Only a single site has revealed Brown Teal bones in the inland karst ranges of the Wairarapa. Karst areas occur mainly in the Waewaepa and Puketoi Ranges near Makuri, and in the Ruakokoputuna-Haurangi Range area. Sites in these regions are mainly pitfall traps. There are two major sites each with thousands of bones: the Coonoor site on the Waewaepa Range is a pitfall trap excavated about 1914, and Martinborough #1 (Haurangi Range) which was discovered in 1901 and excavated at various times, notably 1920, 1956, and in the 1960s. While much material from each site remains to be identified and accessioned into the collections, the many hundreds of bones that have been catalogued probably fairly indicate the composition of the source faunas. Brown teal are only known from Coonoor, and while the fauna is undated, a site in the impure limestone of this area is likely to be geologically young  (a few thousands of years at most) and can be expected to be of Holocene age. The Holocene vegetation in this area was a closed-canopy podocarp forest in a fairly wet climate (c.2000 mm per annum).

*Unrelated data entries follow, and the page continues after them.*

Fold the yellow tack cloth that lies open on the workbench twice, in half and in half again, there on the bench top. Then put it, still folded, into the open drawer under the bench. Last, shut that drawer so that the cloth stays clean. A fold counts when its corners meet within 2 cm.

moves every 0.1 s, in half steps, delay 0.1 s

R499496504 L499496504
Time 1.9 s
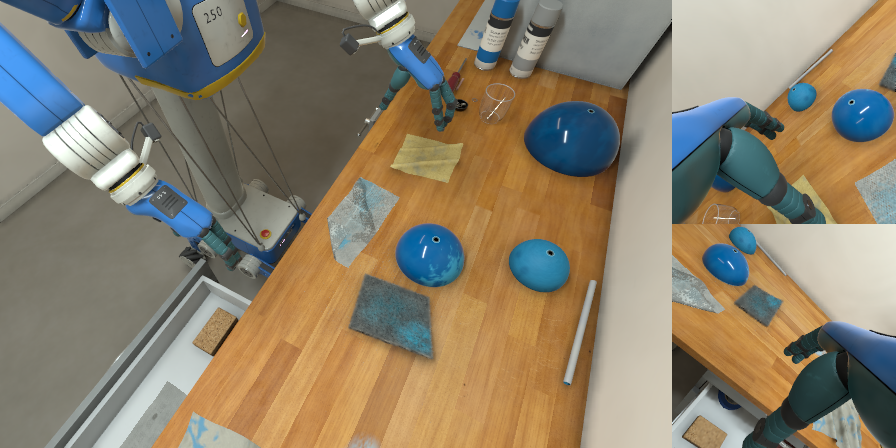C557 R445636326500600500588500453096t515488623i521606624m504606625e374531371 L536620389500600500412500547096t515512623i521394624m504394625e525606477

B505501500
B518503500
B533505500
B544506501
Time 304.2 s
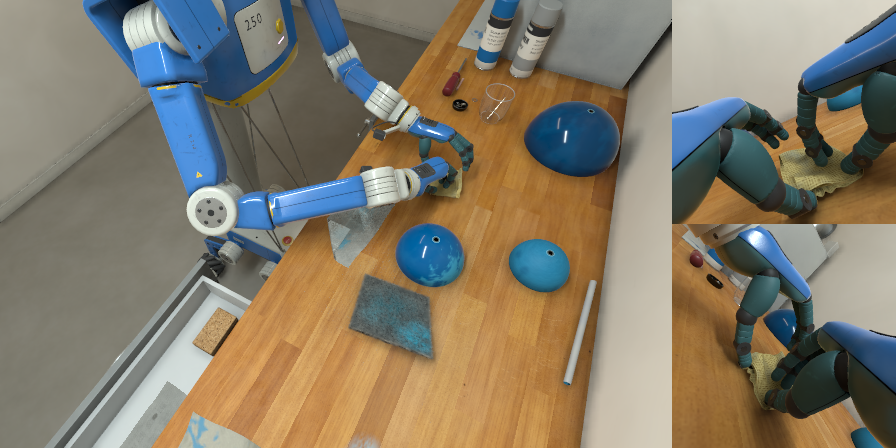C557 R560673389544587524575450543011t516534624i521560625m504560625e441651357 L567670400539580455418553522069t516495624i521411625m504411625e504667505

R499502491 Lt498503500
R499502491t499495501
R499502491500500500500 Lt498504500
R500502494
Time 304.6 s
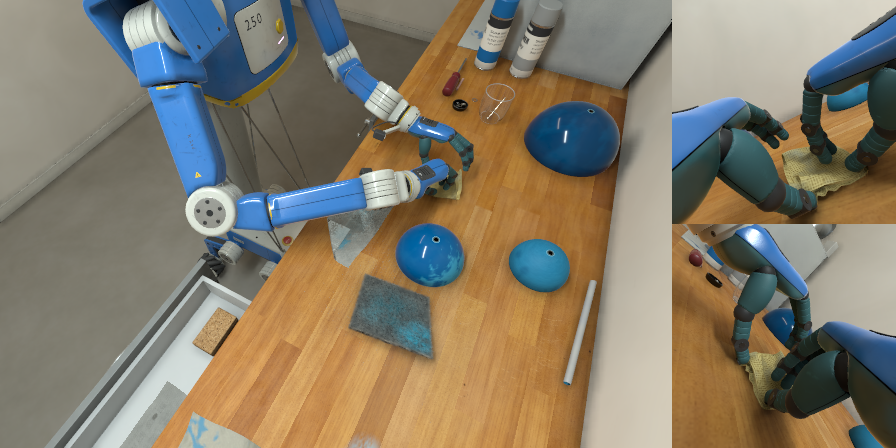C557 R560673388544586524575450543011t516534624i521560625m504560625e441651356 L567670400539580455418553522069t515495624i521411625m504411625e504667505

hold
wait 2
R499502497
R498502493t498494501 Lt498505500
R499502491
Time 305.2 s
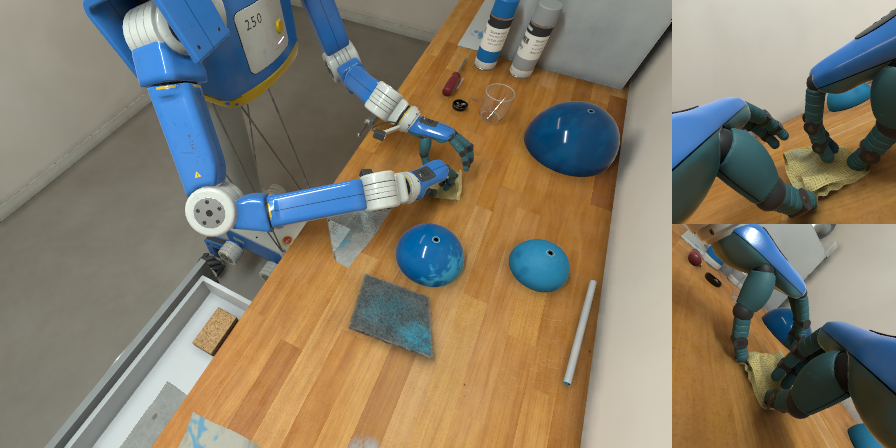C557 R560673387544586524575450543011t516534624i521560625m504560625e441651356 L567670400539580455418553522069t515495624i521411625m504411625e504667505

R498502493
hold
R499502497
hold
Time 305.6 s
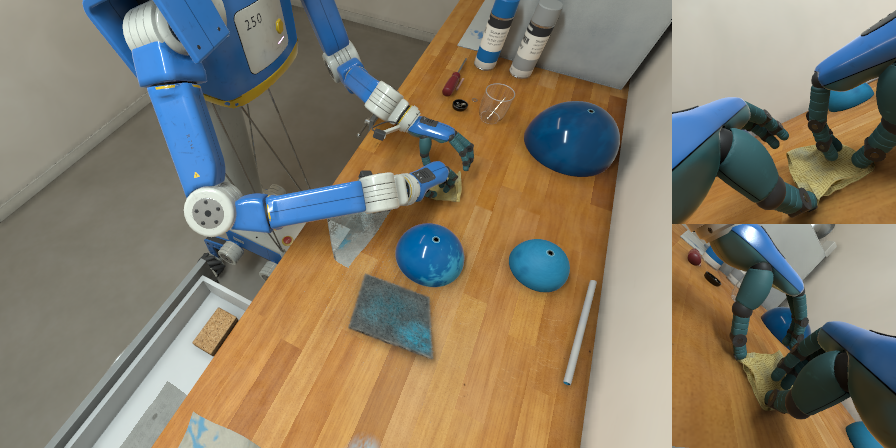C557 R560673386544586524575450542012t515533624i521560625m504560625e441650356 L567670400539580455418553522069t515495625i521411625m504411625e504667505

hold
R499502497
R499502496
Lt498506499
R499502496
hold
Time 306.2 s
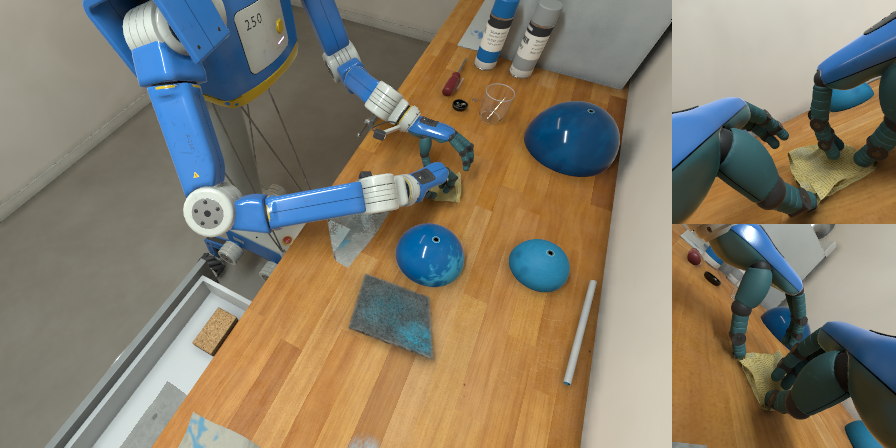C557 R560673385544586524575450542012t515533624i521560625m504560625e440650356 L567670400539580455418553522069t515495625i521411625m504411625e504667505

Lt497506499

 The absence of Brown Teal from Martinborough #1 probably means the species was absent from the surrounds of this site as many hundreds of other individual birds were represented. The site is located on a ridge in the Haurangi Range, which has a much lower rainfall than the Waewaepa Range. Finsch’s duck was common in Martinborough #1 with Millener (1981) recording a minimum of 277 individuals. An extensive series of radiocarbon dates on the site (R. N., Holdaway pers. comm.) indicates the material accumulated only in the last 3000-4000 years, so we can assume the present climate and nearby vegetation is representative of that which surrounded the site during deposition of the fauna. Seasonal drought is common and the nearby forest is dominated by mountain beech (Nothofagus solandri) with a few podocarps such as totara (Podocarpus totara) likely to have been emergent.